Присутствие и бессмертие. Избранные работы - Габриэль Марсель
Шрифт:
Интервал:
Закладка:
Нетрудно видеть, что в той ситуации «тайной полярности видимого и невидимого», о которой мы говорили, действительно содержатся экзистенциально-опытные предпосылки для идеи присутствия в связи с идеей бессмертия, что сначала получило художественное осознание в драматургии, а затем перешло в план философской рефлексии французского мыслителя.

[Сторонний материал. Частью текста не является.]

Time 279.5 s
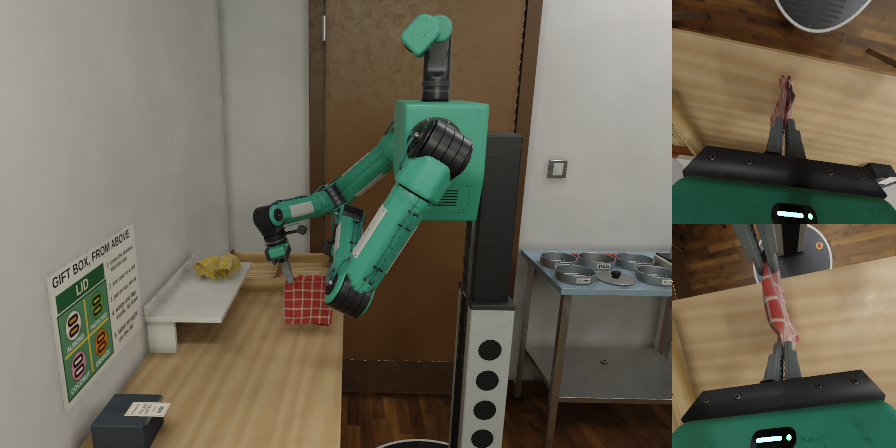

Нам теперь остается сказать несколько слов об интерперсоналистическом характере подобной онтологии, о ее, можно сказать, мы-характере. Здесь уместно будет сказать о том, что с детских лет не только путешествия влекли к себе юного мыслителя, но и театр, драматическая и драматургическая стихия. Действительно, многое в философском развитии французского мыслителя объясняется его укрепившейся еще в детские годы любовью к театру. Увлечение театром, а юный Марсель, по его словам, был «без ума от него», – верный путь к развитию художественного начала будущей творческой личности. Достаточно вспомнить в связи с этим театральные увлечения молодого Блока или А. Бенуа. Но театр для Марселя в его юные годы был не просто захватывающим искусством зрелищного представления, но «привилегированным способом выражения»[5] мысли и чувства. И именно этот мыслительно и, в конце концов, философски акцентированный и артикулированный театр и стал театром Марселя как первичной формой выработки его основных идей. Прежде всего, театр приучил его мыслить в лицах и ради них, способствуя его отказу от философии «Я», от картезианского и, тем более, фихтеанского трансцендентального Эго, из себя, якобы, полагающего не-«Я». Интерсубъективность как основное требование философского поиска вообще, и онтологического – в особенности, имеет у Марселя свои театральные корни. «Я считаю, – пишет сам философ, – что мои персонажи заменяли мне сестер и братьев, которых у меня не было, но которых мне так не хватало»[6]. Искусство, не обязательно драматургическое, способно воссоздавать то, что в объективном плане отсутствует в жизни, но крайне необходимо человеку для его бытия как личности. Такой способ бытия, по Марселю, и есть присутствие (la présence), важнейшая категория его философии бессмертия.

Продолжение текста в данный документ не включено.